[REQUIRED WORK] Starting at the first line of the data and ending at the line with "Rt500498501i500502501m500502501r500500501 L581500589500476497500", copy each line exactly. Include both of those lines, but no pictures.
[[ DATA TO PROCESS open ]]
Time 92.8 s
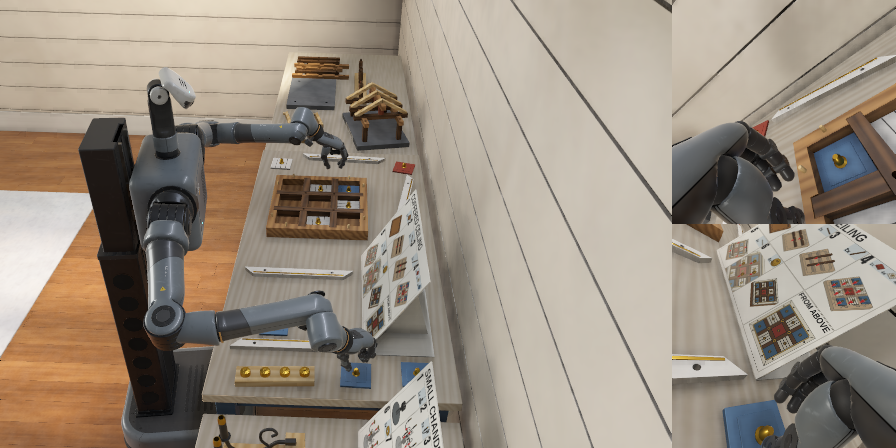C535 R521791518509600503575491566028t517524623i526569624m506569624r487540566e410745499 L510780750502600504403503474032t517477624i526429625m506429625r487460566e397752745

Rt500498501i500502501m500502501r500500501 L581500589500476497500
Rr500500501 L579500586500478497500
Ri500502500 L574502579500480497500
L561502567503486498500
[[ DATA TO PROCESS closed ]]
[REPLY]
Time 92.8 s
C535 R521791518509600503575491566028t517524623i526569624m506569624r487540566e410745499 L510780750502600504403503474032t517477624i526429625m506429625r487460566e397752745

Rt500498501i500502501m500502501r500500501 L581500589500476497500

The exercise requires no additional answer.